Friday, August 17, 2012

学不会。。。


有时候真的不想自己那么聪明,真的很累。。。。 
什么都看透了,那还有意义吗??
宁愿自己傻傻的,什么也不懂,人家说什么就信什么。。。
为什么我就是该聪明的时候不聪明? 该笨的时候却什么都懂??


对不起。。。
知道自己说话之前没有去思考,和你相差实在太大了。。。
对不起,给你难堪了。。。
明明就知道真相却强迫你当坏人,硬要你把事实告诉我, 明知道你是不想伤害我可是还逼你来伤害我。。。


什么时候才会学会说话不要那么酸?什么时候才会停止比较?? 真的很难。。。 因为在乎,所以才这样。。。 请你体谅我。。。


 不知道为什么心情非常低落。。。 所以喝酒去了。。。
就是喜欢用这种方式来自虐,来麻醉自己,让自己什么都不想。。。
很差经对吧???
结果难受的是自己,别人还是好好的。。。


不知道你真的是不善于表达还是只是对我是这样。。。
关心一下,就一下而已,问一句也好,真的有这么难吗??
喝醉酒了才看清谁是在乎我关心我的。。。。


其实说的全部都不重要,地位什么的全都不重要,只要你肯开口关心,主动找我,重视我,就算垫底我也没关系。。。 我的要求。。。 会很高吗??真的有那么难办到吗??


或许是我误会你了。。。我不清楚。。。
或许是你不了解我想要什么吧?
but the the way you treat me... it hurts...
at that moment when i realize things, my tears are threatening to fall....
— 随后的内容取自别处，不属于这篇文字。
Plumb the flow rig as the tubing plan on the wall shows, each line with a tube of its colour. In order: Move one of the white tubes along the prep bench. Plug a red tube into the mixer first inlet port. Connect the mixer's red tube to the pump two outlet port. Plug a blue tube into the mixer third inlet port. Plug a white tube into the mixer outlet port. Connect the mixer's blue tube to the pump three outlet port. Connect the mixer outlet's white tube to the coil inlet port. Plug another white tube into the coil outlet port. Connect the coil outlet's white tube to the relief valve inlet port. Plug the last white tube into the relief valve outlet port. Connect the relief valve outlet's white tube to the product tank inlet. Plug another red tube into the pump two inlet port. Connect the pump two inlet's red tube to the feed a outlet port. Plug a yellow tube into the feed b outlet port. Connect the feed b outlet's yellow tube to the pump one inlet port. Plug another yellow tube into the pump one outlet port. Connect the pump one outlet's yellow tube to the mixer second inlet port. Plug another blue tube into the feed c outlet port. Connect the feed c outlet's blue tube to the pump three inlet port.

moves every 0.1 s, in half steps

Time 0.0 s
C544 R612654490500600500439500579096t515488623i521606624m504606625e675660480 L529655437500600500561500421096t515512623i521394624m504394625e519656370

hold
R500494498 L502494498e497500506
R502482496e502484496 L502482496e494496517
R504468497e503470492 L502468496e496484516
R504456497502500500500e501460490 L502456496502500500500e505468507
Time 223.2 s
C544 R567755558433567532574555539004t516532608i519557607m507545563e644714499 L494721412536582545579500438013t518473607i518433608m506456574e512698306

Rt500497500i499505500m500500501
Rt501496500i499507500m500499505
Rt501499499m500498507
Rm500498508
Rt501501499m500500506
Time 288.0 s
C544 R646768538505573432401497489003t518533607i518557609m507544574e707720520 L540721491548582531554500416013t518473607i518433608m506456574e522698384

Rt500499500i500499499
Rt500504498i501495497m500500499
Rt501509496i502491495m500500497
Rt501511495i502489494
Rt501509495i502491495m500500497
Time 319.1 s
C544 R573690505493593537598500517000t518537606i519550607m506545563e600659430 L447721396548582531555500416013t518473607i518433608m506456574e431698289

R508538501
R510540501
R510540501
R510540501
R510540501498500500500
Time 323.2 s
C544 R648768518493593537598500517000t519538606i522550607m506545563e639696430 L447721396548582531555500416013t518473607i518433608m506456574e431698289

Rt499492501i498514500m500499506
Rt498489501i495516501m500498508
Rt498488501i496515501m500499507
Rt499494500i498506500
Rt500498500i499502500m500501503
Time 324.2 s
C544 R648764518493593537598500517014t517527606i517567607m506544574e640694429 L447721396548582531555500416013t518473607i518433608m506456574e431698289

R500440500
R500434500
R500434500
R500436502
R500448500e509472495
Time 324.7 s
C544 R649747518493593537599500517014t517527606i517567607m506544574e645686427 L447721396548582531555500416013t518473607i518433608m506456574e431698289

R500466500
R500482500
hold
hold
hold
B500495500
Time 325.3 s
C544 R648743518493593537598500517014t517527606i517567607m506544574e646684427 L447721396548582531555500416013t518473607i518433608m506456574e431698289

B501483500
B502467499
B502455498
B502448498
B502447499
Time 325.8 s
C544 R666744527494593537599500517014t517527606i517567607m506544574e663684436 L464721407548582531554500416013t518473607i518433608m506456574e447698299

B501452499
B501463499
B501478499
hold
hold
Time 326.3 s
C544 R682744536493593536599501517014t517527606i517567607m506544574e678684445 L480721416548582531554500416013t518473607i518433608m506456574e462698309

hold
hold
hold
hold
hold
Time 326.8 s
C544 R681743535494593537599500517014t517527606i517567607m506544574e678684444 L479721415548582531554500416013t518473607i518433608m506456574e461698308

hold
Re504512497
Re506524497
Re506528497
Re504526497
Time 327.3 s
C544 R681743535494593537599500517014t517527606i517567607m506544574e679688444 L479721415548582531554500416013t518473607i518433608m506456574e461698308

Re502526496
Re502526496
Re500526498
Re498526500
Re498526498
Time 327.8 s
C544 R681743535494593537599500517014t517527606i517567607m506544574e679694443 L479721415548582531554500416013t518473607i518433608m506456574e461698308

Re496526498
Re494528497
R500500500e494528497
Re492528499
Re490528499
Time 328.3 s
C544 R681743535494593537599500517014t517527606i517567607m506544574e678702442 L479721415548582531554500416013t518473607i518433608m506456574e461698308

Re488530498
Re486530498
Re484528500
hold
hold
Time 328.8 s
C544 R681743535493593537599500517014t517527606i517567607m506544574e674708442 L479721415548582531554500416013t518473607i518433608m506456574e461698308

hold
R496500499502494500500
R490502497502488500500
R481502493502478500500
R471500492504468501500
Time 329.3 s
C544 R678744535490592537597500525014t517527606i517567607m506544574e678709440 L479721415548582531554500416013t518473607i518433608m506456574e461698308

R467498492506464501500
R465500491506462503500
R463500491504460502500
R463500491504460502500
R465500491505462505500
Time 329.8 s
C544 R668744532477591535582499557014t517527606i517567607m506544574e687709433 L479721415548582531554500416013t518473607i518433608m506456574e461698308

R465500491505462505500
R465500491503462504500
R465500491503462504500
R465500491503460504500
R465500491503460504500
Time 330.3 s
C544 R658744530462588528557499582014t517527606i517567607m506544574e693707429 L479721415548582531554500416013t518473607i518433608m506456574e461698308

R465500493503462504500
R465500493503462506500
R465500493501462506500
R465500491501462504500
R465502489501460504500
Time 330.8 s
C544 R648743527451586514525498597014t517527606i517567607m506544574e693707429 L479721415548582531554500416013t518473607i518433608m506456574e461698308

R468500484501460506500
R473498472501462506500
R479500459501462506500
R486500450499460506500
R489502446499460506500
真的很伤心。。。 一直以来都认为只要自己对别人好,重视别人,别人也会用一样的方式对待我。。。 原来是没有这样的事情。。。 从来没有。。。 真的很笨。。。


不知道接下来会是怎样。。。 不过希望历史不要再从演。。。。 我害怕。。。。 希望时间可以冲淡一切。。。 

最后。。。。 
真的很抱歉。。。。。

Sunday, July 22, 2012

Does replying me hurts?? like seriously?

*sigh*
must be after resigning got nth much to do at home,and i'm becoming sensitive... again...
sensitive? or paranoid ? i have a feeling that is neither one =.=
people just wouldn't reply my msg properly...
yea is people, a lot of them -____-||||
i'm so tired of it... tired of feeling upset just because they didn't reply me...
and i'm not really sure why at i upset either...
why?? 
blahhh i don't know what the hell i'm talking here =.=
i'm just feeling soooooooooo frustrated and emo lately...
please stop ignoring me T___T
is not like replying me will die, or you will lose some of your flesh =.=

GAHHHH I NEED TO STOP BEING SO HELPLESS AND PATHETIC...
i hate these... hate all these, and i hate myself....
FML!!

and then when my friend ask me why wouldn't i hate on those people who ever hurt me...
well... that's because... i'm dump like that -___-|| i'm pathetic like that... 
and i am somehow masochistic .... ??? 


就是犯贱,就是可悲,就是爱被人糟蹋。。。 其实一点都不想这样。。。

Tuesday, June 12, 2012

no one care... and no one will... isn't it?

i'm leaving... hello, i'm leaving?? gimme some reaction please guys?? how can you guys act as if nth happen, everything is alright?? 
it gives me a feeling that i'm not part of the HR group...
am i really that unworthy ?? that i dont deserve anything from you guys?? even a question???
that hurts... break my heart into pieces... but what can i do?? at least... i'm leaving... 
guess you guys love the idea of me leaving very much that you will throw a party to celebrate that i'm finally leaving ???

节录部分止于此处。